Personal essays are my favorite kind of writing. When I was first introduced to the work of Chuck Klosterman at the Governor’s Honors Program in 2006, my mind was blown wide open. I didn’t know that you could write about things that really happened to you. I didn’t know that you were allowed to mine your personal experiences to entertain others and to take some of the pressure off of yourself. Sex, Drugs, and Cocoa Puffs changed my life that summer. Forevermore, I was going to write about my truth and my life.
You can’t always control what’s engaging about your life or your truth. I tried. In my college senior seminar program, I wrote about two things: my nerdy pop culture opinions, and my tragic love life/blossoming depression. I liked writing about the first thing more. I desperately wanted praise and acclaim for my thoughts on The Lord of the Rings. That’s who I wanted to be. To Tolkien and Star Wars as Klosterman is to metal and the NBA.
And those essays did okay, I guess. But they didn’t seem to make an impact on my classmates or professors the way that my writing about the harder stuff did. More than once I received the following peer review: “This is really funny. Are you okay?” For better or for worse, funny and not okay have become integral parts of my artistic identity.
It’s meant a lot to me to have platforms to write about my experiences with mental health. It’s been very therapeutic, and it’s meant the world to me to see people sharing my blog posts on Facebook because they relate to something I’ve written. I crave personal essays myself, because I’m fascinated by how people cope with their shit and how a victory looks like something different to each one of us. I believe that the best personal essays make us laugh, cry, think, and learn. I believe that personal essays help re-stoke our own little fires of empathy.
But I have stories that I don’t think I’m allowed to tell, and I don’t know how to reconcile that. Our biopics don’t just star ourselves, and how do you cast the supporting players in your life? How do you cast the characters that were your bad guy? Do you bury your truth out of fear of hurting others? How do we write nonfiction that casts others in an unflattering light? Some of my favorite personal essays to read are about relationships, not just an individual.
I have stories that I’d like to tell. I think that writing them would be a very relieving process for me.
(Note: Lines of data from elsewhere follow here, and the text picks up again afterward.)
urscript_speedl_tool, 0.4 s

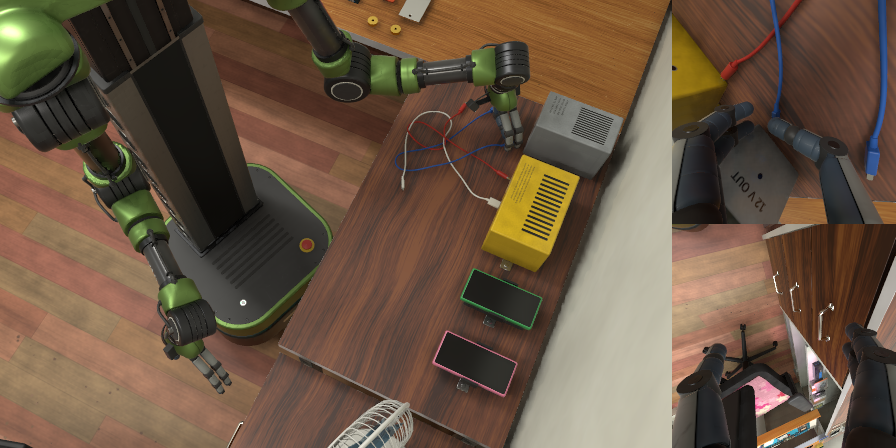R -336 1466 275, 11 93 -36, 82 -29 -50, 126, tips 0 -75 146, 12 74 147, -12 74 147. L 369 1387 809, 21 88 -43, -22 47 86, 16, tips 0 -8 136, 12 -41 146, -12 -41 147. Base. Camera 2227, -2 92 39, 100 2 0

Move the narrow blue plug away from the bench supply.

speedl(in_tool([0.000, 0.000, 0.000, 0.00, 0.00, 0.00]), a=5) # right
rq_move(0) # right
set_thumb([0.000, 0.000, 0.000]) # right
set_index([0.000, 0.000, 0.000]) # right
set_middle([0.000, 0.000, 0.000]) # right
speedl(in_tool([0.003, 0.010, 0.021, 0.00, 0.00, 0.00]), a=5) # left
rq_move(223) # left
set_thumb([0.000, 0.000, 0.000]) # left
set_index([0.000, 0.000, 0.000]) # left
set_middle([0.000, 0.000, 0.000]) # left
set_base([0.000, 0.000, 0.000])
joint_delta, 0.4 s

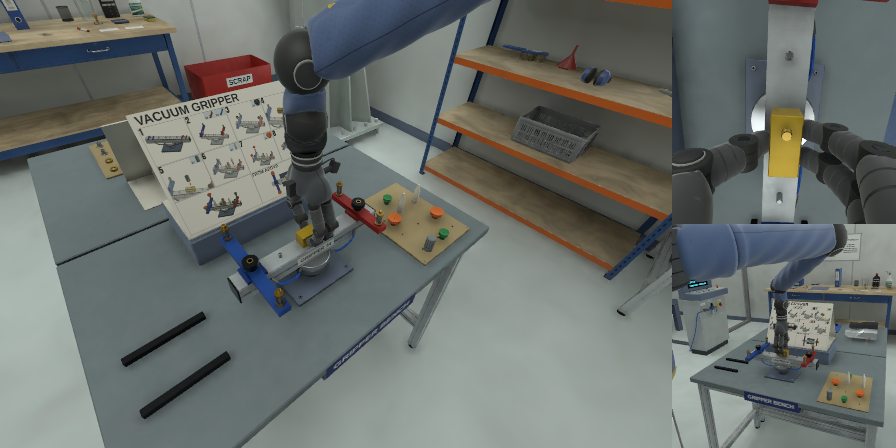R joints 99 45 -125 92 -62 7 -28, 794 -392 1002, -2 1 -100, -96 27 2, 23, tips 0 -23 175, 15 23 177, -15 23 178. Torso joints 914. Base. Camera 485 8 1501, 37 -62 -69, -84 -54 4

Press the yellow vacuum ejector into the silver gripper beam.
If I’m being completely honest, though, some of these stories I just want to tell because I think they’re excellent stories. They’re romantic and gripping and twisting and heartbreaking, and I cherish them even when they’ve hurt me. I think I could write them well, and I want you to read them and share them on Facebook and tell me that I did a good job.
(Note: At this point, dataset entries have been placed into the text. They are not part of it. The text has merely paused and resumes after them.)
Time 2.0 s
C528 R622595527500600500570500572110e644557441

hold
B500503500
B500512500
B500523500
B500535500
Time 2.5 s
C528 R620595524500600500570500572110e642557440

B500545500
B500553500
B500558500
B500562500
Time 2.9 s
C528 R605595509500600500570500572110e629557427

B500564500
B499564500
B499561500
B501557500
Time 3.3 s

What if those are my best stories? I don’t even know how to begin to feel about that possibility. Do our best stories have to be our most torrid ones? (I have a lot of questions for you today. Sorry.) Will I always be better at writing about heartache than I am about The Lord of the Rings? Should I kill my sad darlings and just endeavor to get better at writing about The Lord of the Rings?
I was called a coward once for telling a story that was very hard for me to tell. That story was otherwise really well-received, but it caused at least one person pain. If I could go back in time, I don’t know that I would have done anything differently. But that comment has impacted everything I’ve been willing to write ever since.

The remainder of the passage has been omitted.